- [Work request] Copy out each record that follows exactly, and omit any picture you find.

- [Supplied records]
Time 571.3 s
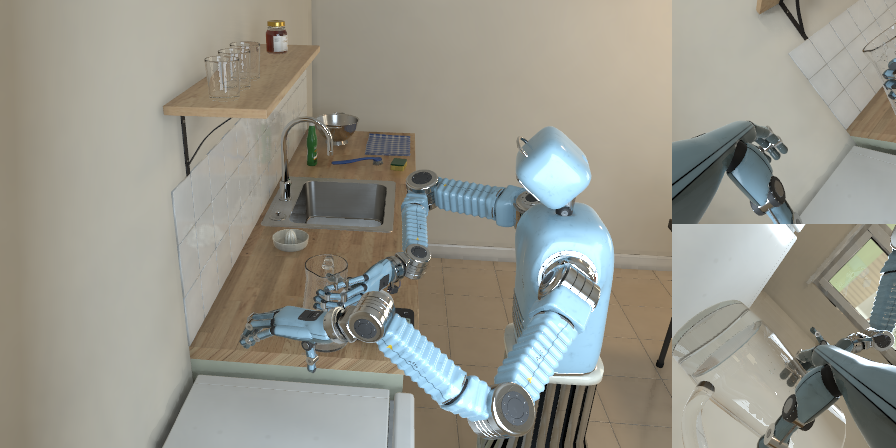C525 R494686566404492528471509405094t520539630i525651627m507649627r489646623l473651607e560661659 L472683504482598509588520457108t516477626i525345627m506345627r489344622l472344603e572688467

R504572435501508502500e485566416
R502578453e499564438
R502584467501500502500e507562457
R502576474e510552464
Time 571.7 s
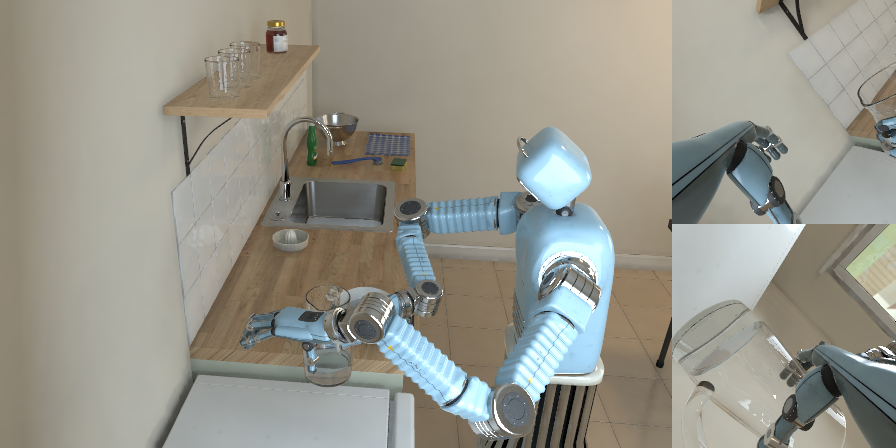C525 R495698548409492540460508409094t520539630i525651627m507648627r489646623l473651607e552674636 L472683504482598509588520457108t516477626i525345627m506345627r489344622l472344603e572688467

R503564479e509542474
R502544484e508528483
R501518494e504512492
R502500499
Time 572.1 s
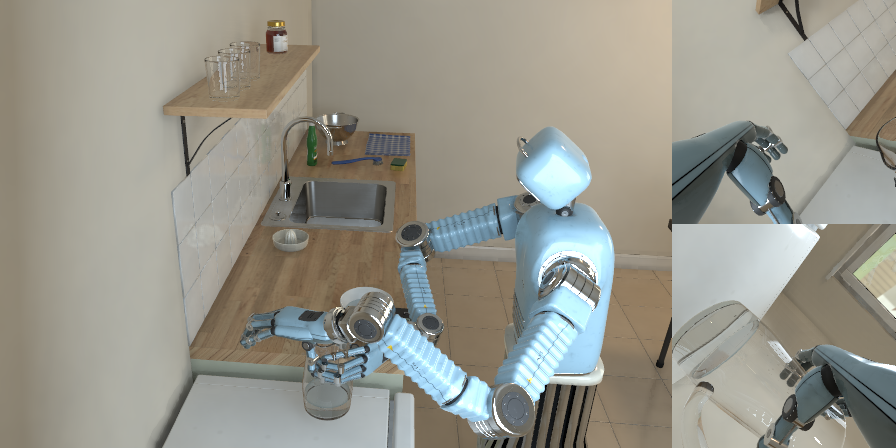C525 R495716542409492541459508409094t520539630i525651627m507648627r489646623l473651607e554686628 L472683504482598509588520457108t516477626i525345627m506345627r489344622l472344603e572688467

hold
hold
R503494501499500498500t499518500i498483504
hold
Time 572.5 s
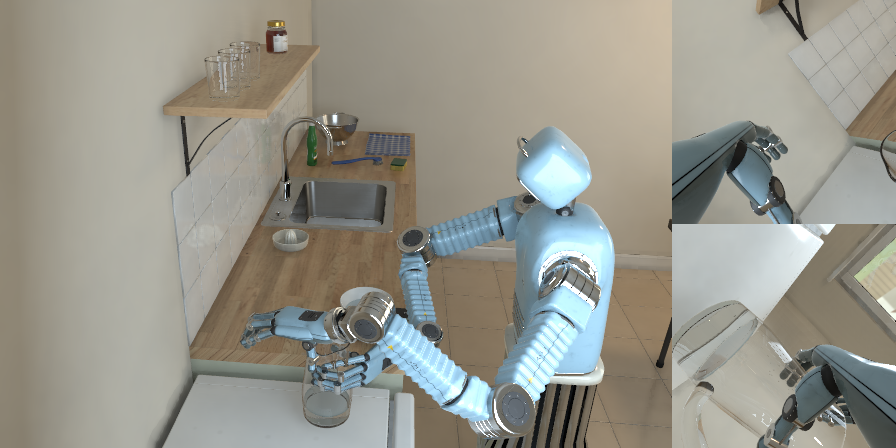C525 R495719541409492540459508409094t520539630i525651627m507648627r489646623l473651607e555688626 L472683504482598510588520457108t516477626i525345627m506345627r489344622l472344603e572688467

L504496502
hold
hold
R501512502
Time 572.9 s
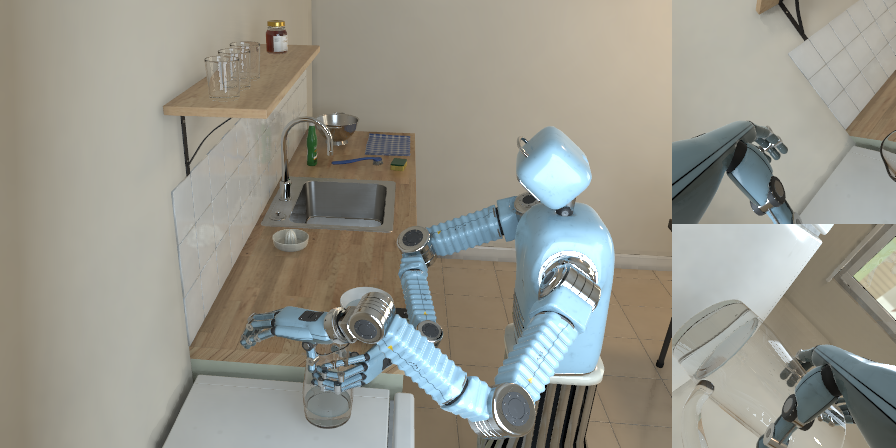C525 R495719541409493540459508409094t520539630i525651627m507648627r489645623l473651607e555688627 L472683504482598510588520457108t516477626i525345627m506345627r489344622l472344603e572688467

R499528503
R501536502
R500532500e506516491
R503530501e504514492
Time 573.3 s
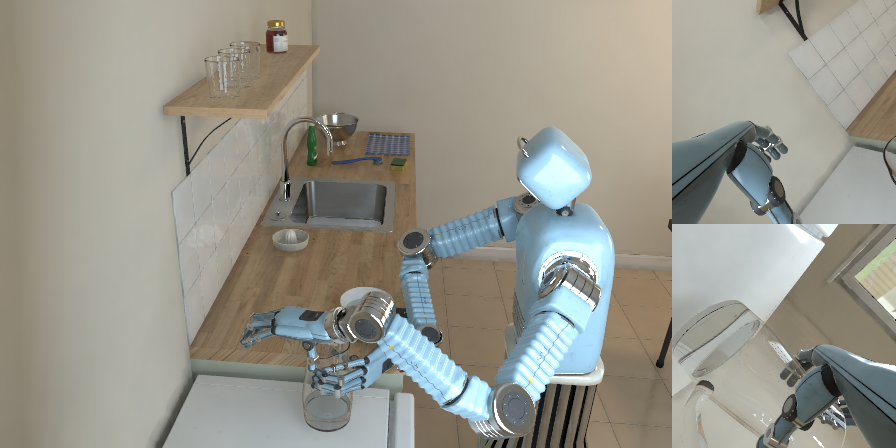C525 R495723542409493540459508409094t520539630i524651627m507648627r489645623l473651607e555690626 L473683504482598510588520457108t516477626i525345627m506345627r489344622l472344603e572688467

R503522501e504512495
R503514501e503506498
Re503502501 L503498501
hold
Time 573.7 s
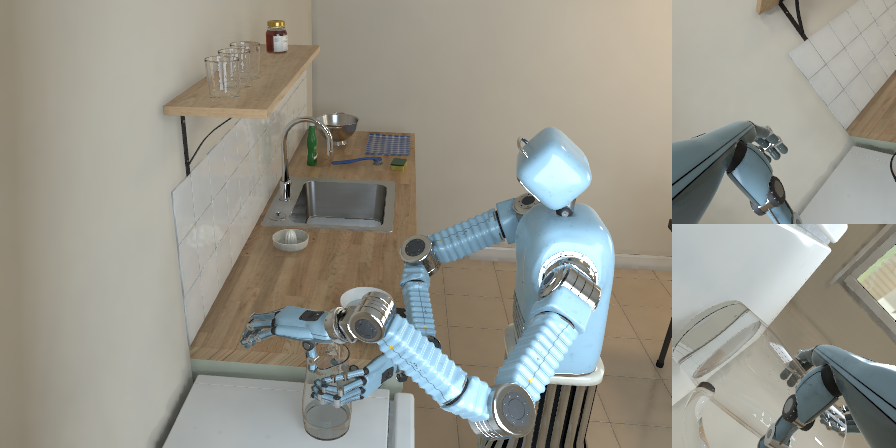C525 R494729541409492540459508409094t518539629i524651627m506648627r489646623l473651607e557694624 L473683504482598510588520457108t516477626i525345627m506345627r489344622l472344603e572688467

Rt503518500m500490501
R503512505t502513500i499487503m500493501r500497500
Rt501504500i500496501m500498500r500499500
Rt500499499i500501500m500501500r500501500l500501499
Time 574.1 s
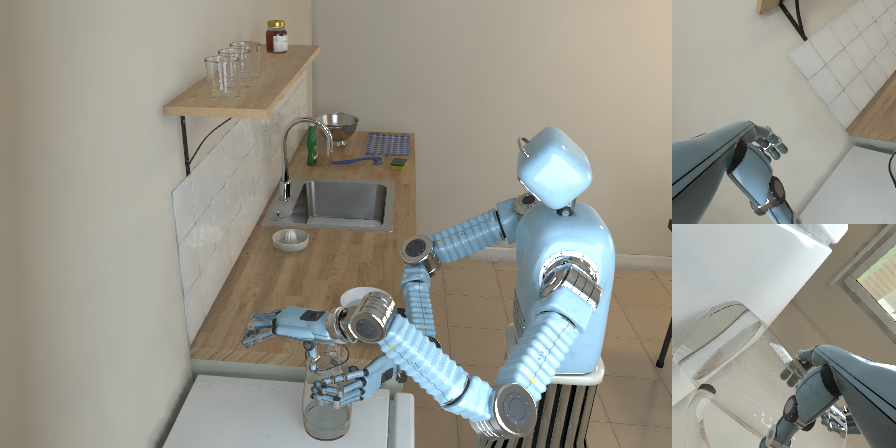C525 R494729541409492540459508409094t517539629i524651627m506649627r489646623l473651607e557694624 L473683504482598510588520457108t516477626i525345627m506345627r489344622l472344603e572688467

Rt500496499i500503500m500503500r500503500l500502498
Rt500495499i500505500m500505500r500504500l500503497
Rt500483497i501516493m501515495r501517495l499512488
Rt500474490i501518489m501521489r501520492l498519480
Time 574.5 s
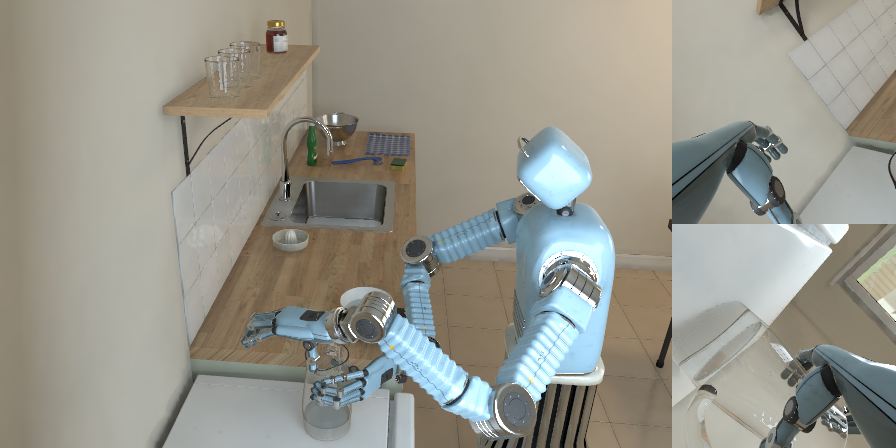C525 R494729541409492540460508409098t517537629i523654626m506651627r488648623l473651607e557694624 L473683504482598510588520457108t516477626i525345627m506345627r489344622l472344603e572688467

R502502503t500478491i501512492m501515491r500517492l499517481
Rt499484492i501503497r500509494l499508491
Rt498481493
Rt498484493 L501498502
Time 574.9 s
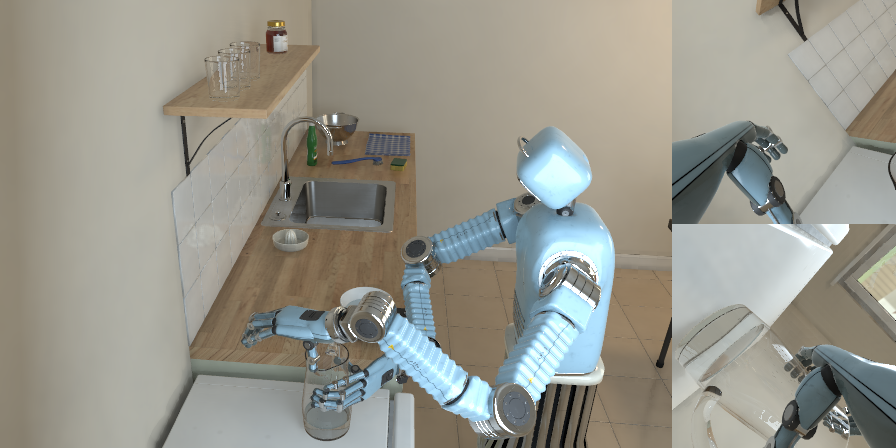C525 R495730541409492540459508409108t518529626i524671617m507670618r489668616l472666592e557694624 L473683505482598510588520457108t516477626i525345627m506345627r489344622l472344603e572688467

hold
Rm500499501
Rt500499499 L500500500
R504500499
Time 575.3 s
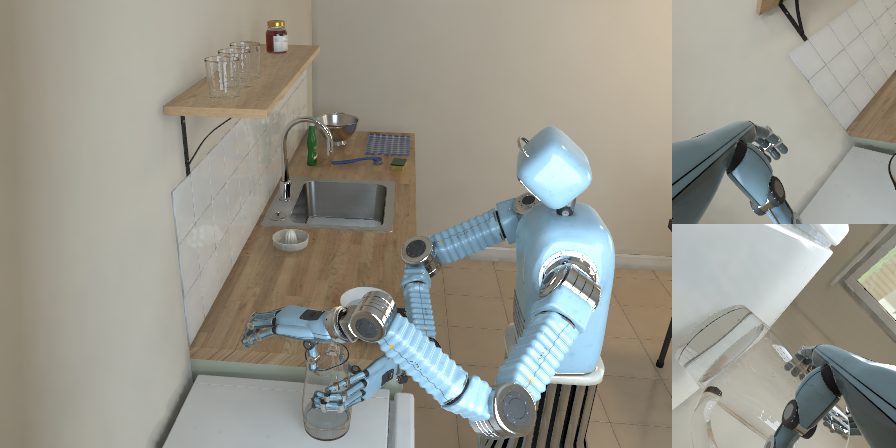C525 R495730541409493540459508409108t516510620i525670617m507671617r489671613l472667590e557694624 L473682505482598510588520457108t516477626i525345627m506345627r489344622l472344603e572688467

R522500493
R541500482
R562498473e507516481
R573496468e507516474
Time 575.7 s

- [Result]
Time 571.3 s
C525 R494686566404492528471509405094t520539630i525651627m507649627r489646623l473651607e560661659 L472683504482598509588520457108t516477626i525345627m506345627r489344622l472344603e572688467

R504572435501508502500e485566416
R502578453e499564438
R502584467501500502500e507562457
R502576474e510552464
Time 571.7 s
C525 R495698548409492540460508409094t520539630i525651627m507648627r489646623l473651607e552674636 L472683504482598509588520457108t516477626i525345627m506345627r489344622l472344603e572688467

R503564479e509542474
R502544484e508528483
R501518494e504512492
R502500499
Time 572.1 s
C525 R495716542409492541459508409094t520539630i525651627m507648627r489646623l473651607e554686628 L472683504482598509588520457108t516477626i525345627m506345627r489344622l472344603e572688467

hold
hold
R503494501499500498500t499518500i498483504
hold
Time 572.5 s
C525 R495719541409492540459508409094t520539630i525651627m507648627r489646623l473651607e555688626 L472683504482598510588520457108t516477626i525345627m506345627r489344622l472344603e572688467

L504496502
hold
hold
R501512502
Time 572.9 s
C525 R495719541409493540459508409094t520539630i525651627m507648627r489645623l473651607e555688627 L472683504482598510588520457108t516477626i525345627m506345627r489344622l472344603e572688467

R499528503
R501536502
R500532500e506516491
R503530501e504514492
Time 573.3 s
C525 R495723542409493540459508409094t520539630i524651627m507648627r489645623l473651607e555690626 L473683504482598510588520457108t516477626i525345627m506345627r489344622l472344603e572688467

R503522501e504512495
R503514501e503506498
Re503502501 L503498501
hold
Time 573.7 s
C525 R494729541409492540459508409094t518539629i524651627m506648627r489646623l473651607e557694624 L473683504482598510588520457108t516477626i525345627m506345627r489344622l472344603e572688467

Rt503518500m500490501
R503512505t502513500i499487503m500493501r500497500
Rt501504500i500496501m500498500r500499500
Rt500499499i500501500m500501500r500501500l500501499
Time 574.1 s
C525 R494729541409492540459508409094t517539629i524651627m506649627r489646623l473651607e557694624 L473683504482598510588520457108t516477626i525345627m506345627r489344622l472344603e572688467

Rt500496499i500503500m500503500r500503500l500502498
Rt500495499i500505500m500505500r500504500l500503497
Rt500483497i501516493m501515495r501517495l499512488
Rt500474490i501518489m501521489r501520492l498519480
Time 574.5 s
C525 R494729541409492540460508409098t517537629i523654626m506651627r488648623l473651607e557694624 L473683504482598510588520457108t516477626i525345627m506345627r489344622l472344603e572688467

R502502503t500478491i501512492m501515491r500517492l499517481
Rt499484492i501503497r500509494l499508491
Rt498481493
Rt498484493 L501498502
Time 574.9 s
C525 R495730541409492540459508409108t518529626i524671617m507670618r489668616l472666592e557694624 L473683505482598510588520457108t516477626i525345627m506345627r489344622l472344603e572688467

hold
Rm500499501
Rt500499499 L500500500
R504500499
Time 575.3 s
C525 R495730541409493540459508409108t516510620i525670617m507671617r489671613l472667590e557694624 L473682505482598510588520457108t516477626i525345627m506345627r489344622l472344603e572688467

R522500493
R541500482
R562498473e507516481
R573496468e507516474
Time 575.7 s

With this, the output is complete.